Sat, Nov 16, 2013 - Page 3 News List

Wi-Fi access points on city’s buses may harm health: TEPCA

By Lee I-chia  /  Staff reporter

Claiming that Wi-Fi access points installed at the rear of buses in Taipei would cause a negative electromagnetic radiation effect on passengers, the Taiwan Electromagnetic Radiation Hazard Protection and Control Association (TEPCA) yesterday urged the city government to post a warning notice near the back seats.

Members of the association said that by using electromagnetic radiation detectors to test the radiation levels close to the Wi-Fi access points, they had discovered that levels could reach as high as 10,000 to 100,000 times the background level.

“Wi-Fi is a possible carcinogen, and long-term exposure can cause headaches, anxiety, discomfort and may even cause cancer,” TEPCA director Jennifer Nien (粘麗玉) said. “It is not the correct decision to install Wi-Fi access points near bus drivers.”

However, she said passengers should also be warned about the electromagnetic radiation emitted by the Wi-Fi access points by adding a warning notice such as: “Stay away” or “Avoid staying for too long” near the back seats of buses, stressing that especially pregnant women, children, elderly people and people suffering from illnesses should avoid the back seat.

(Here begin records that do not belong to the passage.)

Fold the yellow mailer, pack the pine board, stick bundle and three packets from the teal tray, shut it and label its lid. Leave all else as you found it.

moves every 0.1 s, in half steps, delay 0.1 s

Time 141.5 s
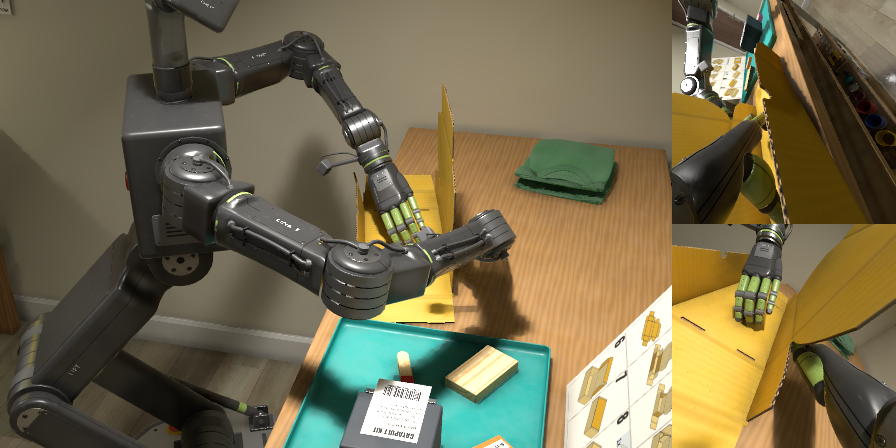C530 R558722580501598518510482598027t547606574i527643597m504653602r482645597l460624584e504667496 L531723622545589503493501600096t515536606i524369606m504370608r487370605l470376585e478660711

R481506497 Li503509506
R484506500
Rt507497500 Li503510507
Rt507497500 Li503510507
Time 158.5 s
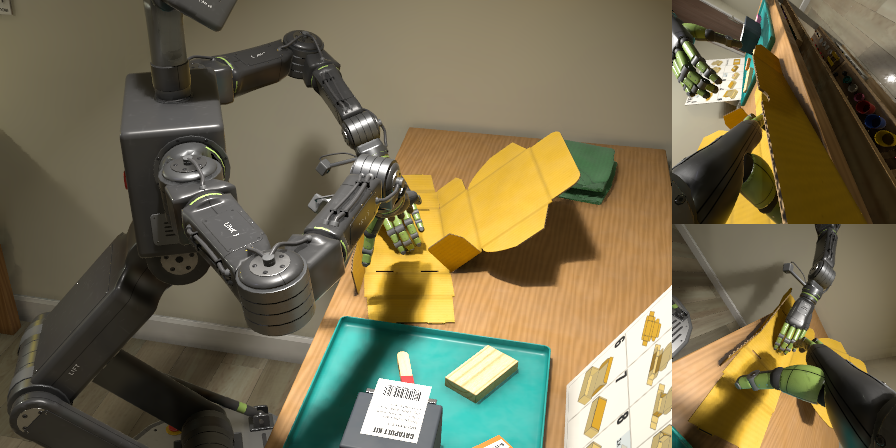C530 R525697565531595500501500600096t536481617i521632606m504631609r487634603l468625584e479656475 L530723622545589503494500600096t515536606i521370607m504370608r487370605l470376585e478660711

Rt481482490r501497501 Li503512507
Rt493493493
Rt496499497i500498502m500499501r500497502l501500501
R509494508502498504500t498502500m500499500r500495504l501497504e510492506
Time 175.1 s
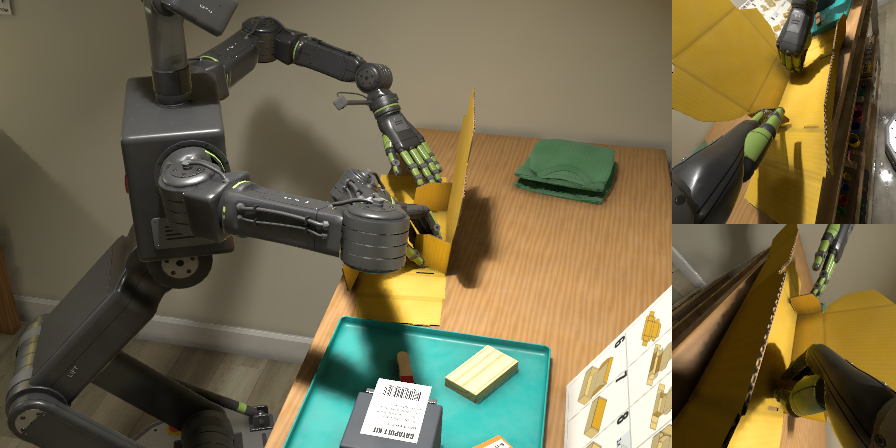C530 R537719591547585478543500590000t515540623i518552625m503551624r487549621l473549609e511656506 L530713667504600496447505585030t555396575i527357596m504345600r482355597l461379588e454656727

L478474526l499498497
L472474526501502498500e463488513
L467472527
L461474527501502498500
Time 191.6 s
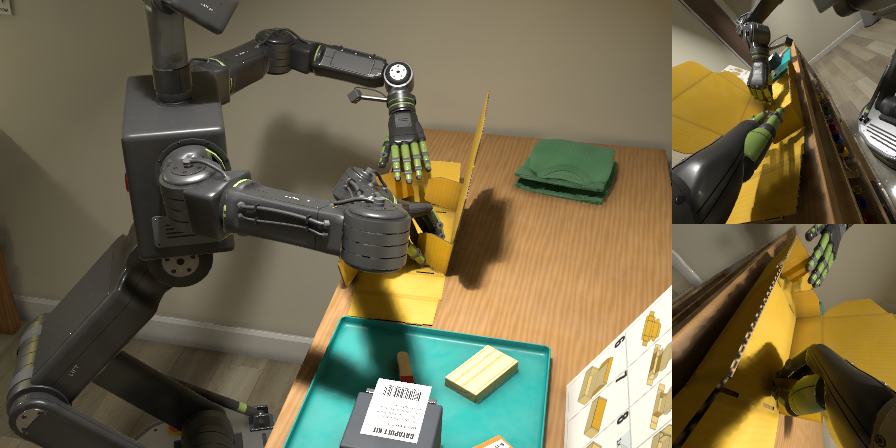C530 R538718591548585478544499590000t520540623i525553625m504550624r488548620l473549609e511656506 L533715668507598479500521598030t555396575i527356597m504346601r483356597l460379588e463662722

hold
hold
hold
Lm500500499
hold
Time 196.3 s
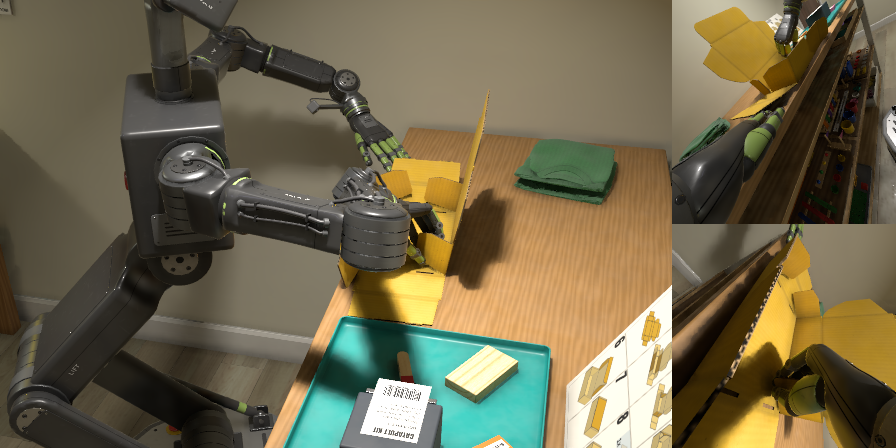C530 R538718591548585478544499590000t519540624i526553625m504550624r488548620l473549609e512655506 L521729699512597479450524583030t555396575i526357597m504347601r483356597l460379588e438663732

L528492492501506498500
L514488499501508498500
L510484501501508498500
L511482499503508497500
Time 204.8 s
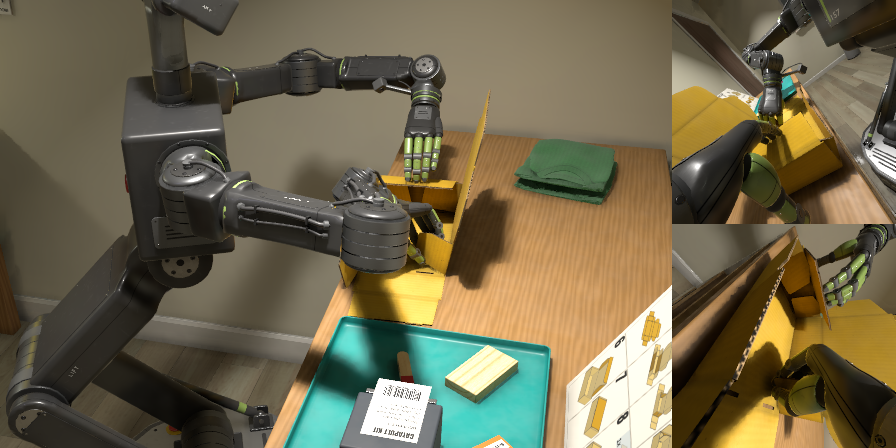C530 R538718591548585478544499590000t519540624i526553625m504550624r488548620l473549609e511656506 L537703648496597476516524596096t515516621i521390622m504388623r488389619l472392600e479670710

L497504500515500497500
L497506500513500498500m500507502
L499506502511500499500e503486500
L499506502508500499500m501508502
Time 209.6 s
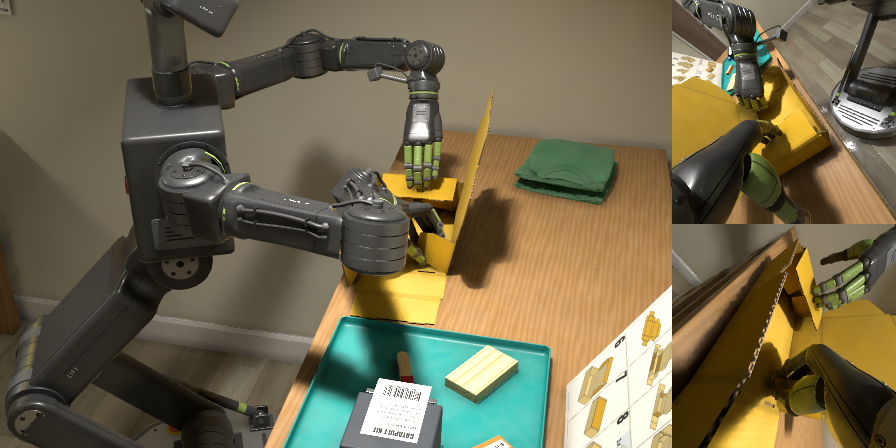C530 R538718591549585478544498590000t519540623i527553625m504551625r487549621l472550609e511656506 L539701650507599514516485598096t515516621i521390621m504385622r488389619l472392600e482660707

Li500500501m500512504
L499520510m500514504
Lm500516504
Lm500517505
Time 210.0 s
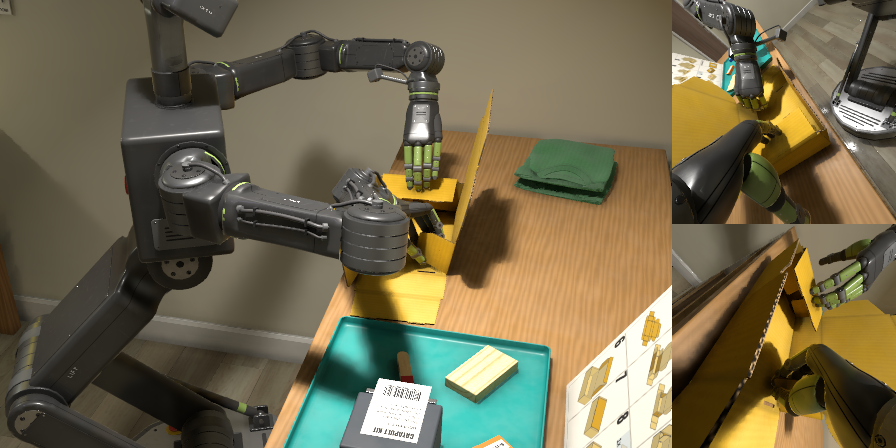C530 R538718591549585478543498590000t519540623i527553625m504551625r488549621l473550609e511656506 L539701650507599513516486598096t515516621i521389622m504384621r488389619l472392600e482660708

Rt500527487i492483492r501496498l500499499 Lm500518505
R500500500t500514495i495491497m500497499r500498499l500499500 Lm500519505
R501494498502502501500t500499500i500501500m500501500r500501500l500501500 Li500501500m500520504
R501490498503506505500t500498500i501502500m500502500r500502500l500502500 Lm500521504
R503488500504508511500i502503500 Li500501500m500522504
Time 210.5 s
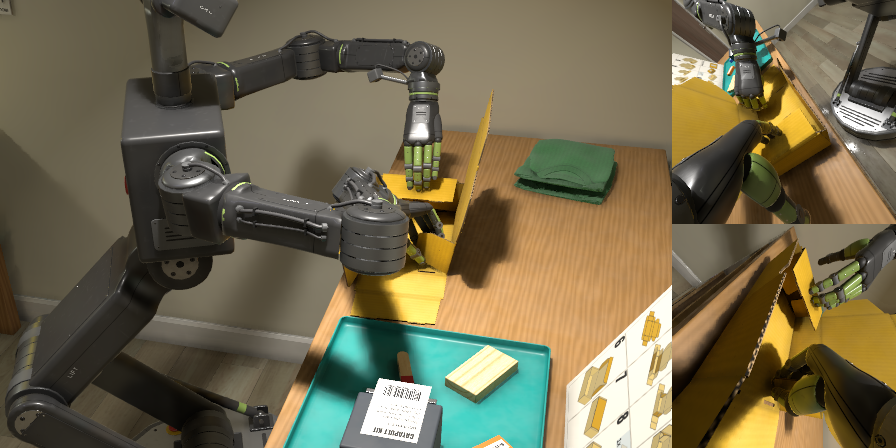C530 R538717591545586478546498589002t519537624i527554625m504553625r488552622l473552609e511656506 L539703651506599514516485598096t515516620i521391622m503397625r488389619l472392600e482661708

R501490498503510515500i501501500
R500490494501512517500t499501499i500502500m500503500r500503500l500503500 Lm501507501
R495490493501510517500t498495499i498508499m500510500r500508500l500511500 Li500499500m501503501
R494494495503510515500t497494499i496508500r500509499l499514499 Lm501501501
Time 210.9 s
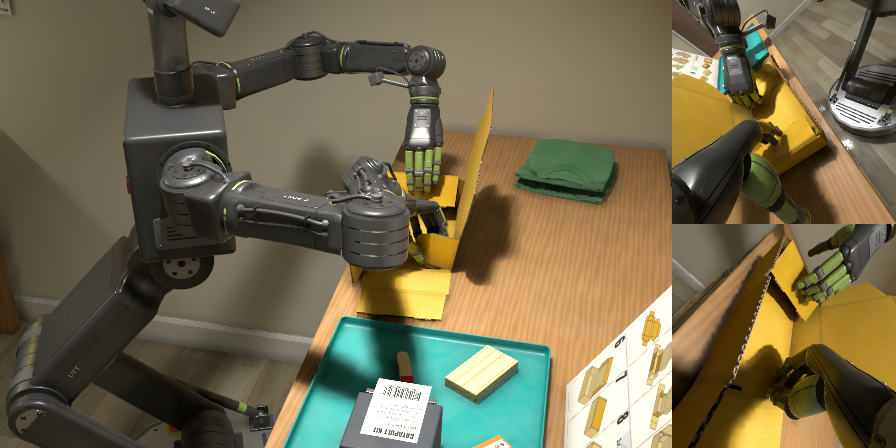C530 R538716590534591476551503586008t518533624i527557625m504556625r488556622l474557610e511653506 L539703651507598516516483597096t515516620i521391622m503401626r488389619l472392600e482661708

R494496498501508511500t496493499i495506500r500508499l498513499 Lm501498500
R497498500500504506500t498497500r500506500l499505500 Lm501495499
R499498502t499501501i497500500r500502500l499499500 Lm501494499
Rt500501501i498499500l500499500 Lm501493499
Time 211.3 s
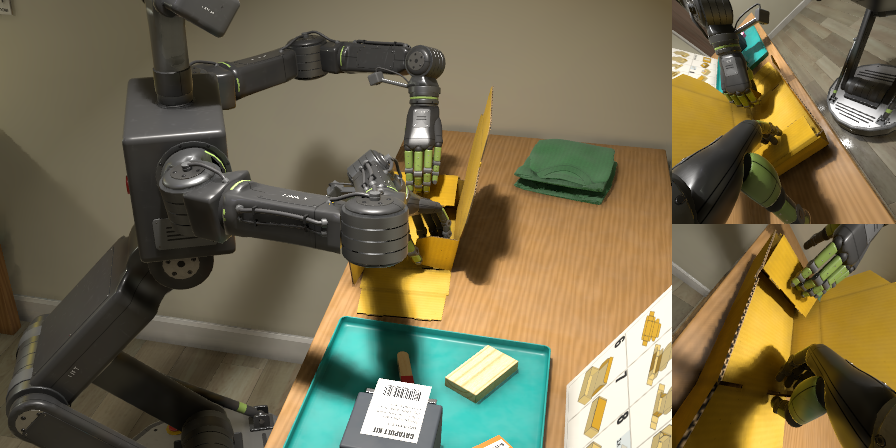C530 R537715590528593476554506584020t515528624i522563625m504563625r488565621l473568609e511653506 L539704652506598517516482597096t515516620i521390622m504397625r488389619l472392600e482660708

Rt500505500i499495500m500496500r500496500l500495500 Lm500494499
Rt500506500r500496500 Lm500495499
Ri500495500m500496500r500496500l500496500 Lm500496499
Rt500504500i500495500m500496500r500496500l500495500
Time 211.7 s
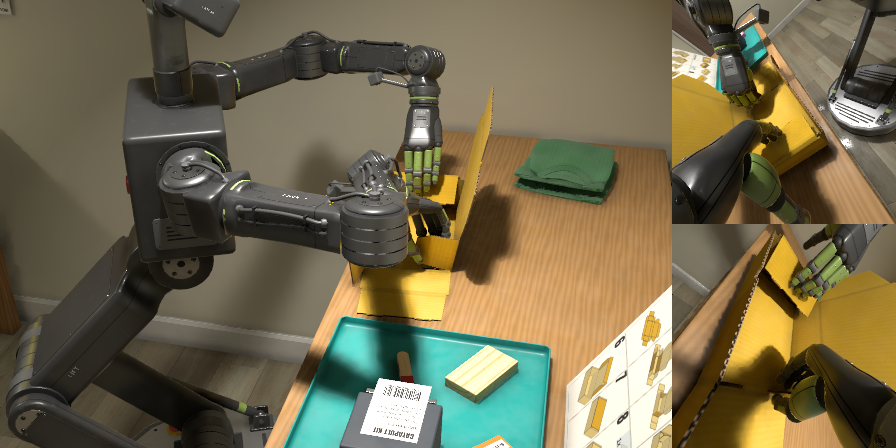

At the association’s press conference yesterday, Taipei City Government Department of Information Technology Commissioner Chan Te-tsun (詹德存) said the Wi-Fi access points on the city’s buses have been examined by the National Communications Commission and the levels of electromagnetic waves emitted fall within the reference level stipulated by the Environmental Protection Administration (EPA).

There is no clear evidence that Wi-Fi signals harm human health, he said.

In tests held by members of the association on a bus yesterday, the results showed the levels to be below the EPA’s reference level, so Chan said it was unnecessary to post warning notices that may cause panic.

However, TEPCA board member Wu Li-hui (吳麗慧) said the measurements used by the city government and the association were different and that may cause the public to underestimate the levels of electromagnetic radiation that they are being exposed to.

Nien said TEPCA would invite Taipei City Government officials to conduct joint tests to confirm the actual levels of electromagnetic radiation emitted.